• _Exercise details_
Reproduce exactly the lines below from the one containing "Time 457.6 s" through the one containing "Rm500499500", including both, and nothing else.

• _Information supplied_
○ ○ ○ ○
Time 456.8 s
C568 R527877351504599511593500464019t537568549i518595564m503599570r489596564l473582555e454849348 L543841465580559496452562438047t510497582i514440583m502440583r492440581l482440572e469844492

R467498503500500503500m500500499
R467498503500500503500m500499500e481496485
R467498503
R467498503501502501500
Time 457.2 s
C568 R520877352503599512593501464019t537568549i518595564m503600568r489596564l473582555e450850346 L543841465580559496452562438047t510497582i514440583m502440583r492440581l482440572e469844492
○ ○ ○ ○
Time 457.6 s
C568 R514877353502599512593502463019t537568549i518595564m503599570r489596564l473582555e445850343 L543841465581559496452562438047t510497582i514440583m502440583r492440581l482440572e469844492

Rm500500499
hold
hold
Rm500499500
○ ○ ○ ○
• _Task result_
Time 457.6 s
C568 R514877353502599512593502463019t537568549i518595564m503599570r489596564l473582555e445850343 L543841465581559496452562438047t510497582i514440583m502440583r492440581l482440572e469844492

Rm500500499
hold
hold
Rm500499500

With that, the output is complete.